Q: Please rate the meeting(s) using the following scale: 1 (not at all) to 3 (reasonably) to 5 (exceptionally).
|How useful was the meeting?||0%||0%||0%||25%||75%|
|Was the meeting well run and organized?||0%||0%||0%||25%||75%|
Q: Was the meeting what you expected?
|Yes||Much better/more than expected.|
Q: Would you recommend GMOD meetings to others
Q: Do you have suggestions for improving GMOD meetings in the future?
- I think it is important to keep it at the same time as the PAG (or the ISMB) as it might be difficult for some to attend if its not related to some other big conference.
- Overall the meeting was pretty good and more useful for me than I expected. I do not think people would mind paying a small registration fee in order to help around with the food cost (and maybe have some croissant and such in the morning).
- I think speakers shouldn't be disturbed during their speech, it is better to question them after their presentation is done.
- Keep running them like this. Having the catered lunch on site was a huge plus for networking with other attendees, which is why we attend. Planned social events for the express purpose of mixing/networking would be a plus.

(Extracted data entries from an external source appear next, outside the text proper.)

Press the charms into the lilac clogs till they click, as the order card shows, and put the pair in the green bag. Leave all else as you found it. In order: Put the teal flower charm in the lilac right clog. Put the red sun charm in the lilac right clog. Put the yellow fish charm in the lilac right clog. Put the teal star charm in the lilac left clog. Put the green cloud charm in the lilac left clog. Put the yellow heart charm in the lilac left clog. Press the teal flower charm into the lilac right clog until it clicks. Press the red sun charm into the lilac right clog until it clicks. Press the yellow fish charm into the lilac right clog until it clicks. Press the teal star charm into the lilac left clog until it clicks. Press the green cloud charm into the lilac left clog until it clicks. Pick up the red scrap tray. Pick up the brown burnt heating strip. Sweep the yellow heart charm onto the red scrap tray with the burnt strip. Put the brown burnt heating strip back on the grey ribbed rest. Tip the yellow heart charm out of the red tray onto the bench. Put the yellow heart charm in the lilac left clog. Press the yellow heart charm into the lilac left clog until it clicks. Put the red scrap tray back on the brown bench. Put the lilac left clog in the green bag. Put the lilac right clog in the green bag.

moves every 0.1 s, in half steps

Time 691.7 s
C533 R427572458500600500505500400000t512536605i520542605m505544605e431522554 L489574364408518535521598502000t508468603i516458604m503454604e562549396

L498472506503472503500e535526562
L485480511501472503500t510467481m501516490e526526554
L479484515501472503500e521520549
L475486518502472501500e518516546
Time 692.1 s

- I'd like to see more pure bench biologists there. It's unclear to me how we could accomplish this, but I think GMOD's success of failure will ultimately depend on the degree to which we are able to reach the rank and file (non-informatics) scientist.
- I think at this stage GMOD meetings should focus on a wide variety of subject matters and deal with people with a widely different levels of experience.

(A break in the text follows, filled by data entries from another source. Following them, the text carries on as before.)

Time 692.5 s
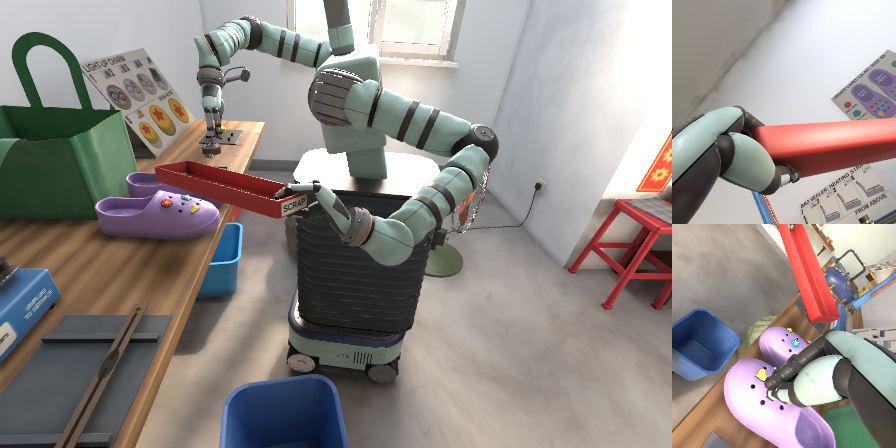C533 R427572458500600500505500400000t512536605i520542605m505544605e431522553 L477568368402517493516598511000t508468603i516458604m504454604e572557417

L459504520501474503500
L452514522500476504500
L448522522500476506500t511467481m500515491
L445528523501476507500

- Include a tutorial for first time users.
- More presentations on GBrowse (since it's the most popular?)
- Better networking would have been nice.
Additional feedback, suggestions, criticism, and praise.
- It was a goldmine.
- Thanks for helping to organize the meeting, we really got a lot out of it.
- The organizers really know how to keep things casual, and approachable.
- We were glad to see such large attendance. The seating arrangement worked out well for the presentation format. Proximity to PAG was a benefit. Looking forward to next year!
- I liked the fact that it was a mix between presentation and open discussion. This way presentation usually lead to interesting discussions related to it.
- Thanks again for a great meeting!
- I am not a GMOD user (yet) and I came to this meeting to learn about GMOD. Besides clear and good presentations exploring many facets of GMOD, the GMOD users and developers were very accommodating in explaining the more basic points of GMOD.
- I was really looking forward to it, and I ended up enjoying it immensely.
- I think one of the more important tasks that GMOD has to face is finding user interface tools that will allow biologists to comfortably interact with data stored in a Chado database.
- The meeting is more helpful for those who use GMOD before than first time users.
- I like the addition of the lunch. It made things smoother.